Somaclonal variation is of particular concern for slow growth cultures as often clonal material is used for re-establishment programmes. Continuous sub-culturing can cause genetic changes in plants and lead to progenies with altered genetic characteristics. This is also known as somaclonal variation which is unpredictable in nature and can be both heritable and non-heritable. Slow growth storage is usually used for organized cultures such as shoots as use of undifferentiated tissues such as callus can be more susceptible to somaclonal variation. Although not directly promoted for conservation purposes the propagation of somaclones with superior characteristics may have real potential for reducing stress on natural populations if they were to have similar qualities and compounds.
Biotechnology certainly is an important factor in the conservation or rare and endangered species playing a vital role as a tool for in vitro conservation and as a supporting mechanism for conventional methods of conservation. Biotechnology has helped improve conservation and genetic resources especially with problem species and has provided advanced measures to conserve threatened plant germplasm. In vitro techniques and storage methods have made the establishment of extensive germplasm collections possible. This has multiple benefits by increasing collections size while decreasing the collection pressure on wild populations, allowing continuous supplies of material for re-establishment of wild populations, ecological research and economic uses.

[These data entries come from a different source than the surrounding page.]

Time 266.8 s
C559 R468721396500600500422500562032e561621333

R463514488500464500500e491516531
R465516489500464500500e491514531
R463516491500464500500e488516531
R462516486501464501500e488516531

Some of the most critical aspects of these biotechnologies are in vitro collecting, slow growth, and cryopreservation. Tissue culture itself provides a fundamental basis for in vitro germplasm cultivation whilst also being a supporting platform for cryopreservation and other storage methods. The development of these storage methods has provided the possibility of establishing extensive germplasm collections with a vast genetic diversity. Slow-growth storage techniques are slightly more advanced than cryopreservation techniques as more research into species specific protocols is required before cryopreservation can be utilised extensively for a wide range of flora.

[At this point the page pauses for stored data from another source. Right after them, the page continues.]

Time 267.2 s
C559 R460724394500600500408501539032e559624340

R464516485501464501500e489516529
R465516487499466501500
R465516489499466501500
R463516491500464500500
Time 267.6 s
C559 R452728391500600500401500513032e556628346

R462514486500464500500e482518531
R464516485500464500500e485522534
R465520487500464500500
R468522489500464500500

While all the technologies mentioned above do provide excellent potential for future conservation and there is a real need for widespread training and collaboration they are expensive and as a large proportion of the worlds threatened taxa are located in developing countries it may pose problems for the future. Networking and exchanging ideas, information and material between in vitro facilities, botanic gardens, research centres and learning institutions at a regional, national and international level will be of particular importance to any large scale conservation effort. Also as people become more aware of man's impact on the planet there is a greater need for the broadening and availability of information and the direct participation of those people be they farmers, tribes, villagers, walkers, hunters etc.